Alors, comme ça, les ordinateurs seraient des instruments du Diable ? Newt n’avait aucune difficulté à le croire. Il fallait bien que ce soient les instruments de quelqu’un,et il avait la preuve que ce n’étaient pas les siens.
La voiture s’arrêta avec une secousse.
La base aérienne semblait avoir subi des dégâts. Plusieurs gros arbres s’étaient abattus à proximité de l’entrée, et des hommes tentaient de les dégager avec une pelleteuse. Le garde en faction les observait sans passion, mais il se retourna à moitié et lança un regard froid en direction de la voiture.
« Bon, décida Newt. Choisis une carte. »
3001. À l’avers du nid de l’Aigle eftoit chu le grandz frefne.
« C’est tout ?
– Oui. Nous avions toujours cru que c’était une référence à la révolution d’Octobre. Continue sur ce chemin et tourne à gauche. »
Le tournant les mena sur une petite route étroite, que longeait sur la gauche la clôture grillagée de la base.
« Et maintenant, range-toi ici. Il y a souvent des voitures dans le coin, personne n’y fait attention, expliqua Anathème.
– Où est-ce qu’on est ?
– C’est le rendez-vous local des amoureux.
– Voilà donc pourquoi le sol semble moquetté de caoutchouc. »
Ils suivirent la route ombragée d’arbres sur une centaine de mètres jusqu’au frêne. Agnès avait eu raison. Il était très grand. Il était tombé sur la barrière.

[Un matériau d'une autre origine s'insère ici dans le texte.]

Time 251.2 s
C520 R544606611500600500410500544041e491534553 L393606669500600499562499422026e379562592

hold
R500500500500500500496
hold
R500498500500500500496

Un garde, assis dessus, fumait une cigarette. C’était un Noir. Newt culpabilisait toujours en présence de Noirs américains, redoutant qu’on ne le blâme pour deux cents ans d’esclavagisme.
L’homme se redressa à leur approche, puis reprit une posture plus détendue.
« Oh, salut, Anathème, lança-t-il.
– Salut, George. Sacrée tempête, non ?
– C’est sûr. »
Ils continuèrent leur route. Il les regarda jusqu’à ce qu’ils aient disparu.
« Tu le connais ? demanda Newt avec une nonchalance de commande.
– Oh, oui. De temps en temps, on en voit quelques-uns au pub local. Ils sont sympas, et toujours très propres.
– Est-ce qu’il nous tirerait dessus si on entrait tout simplement ?
– Il pointerait sûrement son arme sur nous avec un air menaçant, admit Anathème.
– Ça me suffit amplement. Alors, tu suggères quoi ?
– Eh bien, Agnès a dû voir venir quelque chose. Alors, je propose que nous attendions, il ne fait plus aussi mauvais, maintenant que le vent est tombé.
– Oh. » Newt regarda les nuages s’amasser sur l’horizon. « Cette brave vieille Agnès ! »
Adam pédalait sur la route à un train soutenu, Toutou galopant derrière lui, en tentant à l’occasion de lui mordre le pneu, par pure exaltation.
Avec un bruit de crécelle, Pepper jaillit de chez elle. On reconnaissait sans peine son vélo. Elle croyait l’avoir amélioré par l’adjonction d’un bout de carton habilement maintenu au contact des rayons par une pince à linge. Les chats avaient appris à entamer les procédures d’esquive deux pâtés de maisons avant qu’elle n’arrive.
« Je pense qu’on pourrait couper par Drovers Lane et remonter par les bois de Roundhead, suggéra Pepper.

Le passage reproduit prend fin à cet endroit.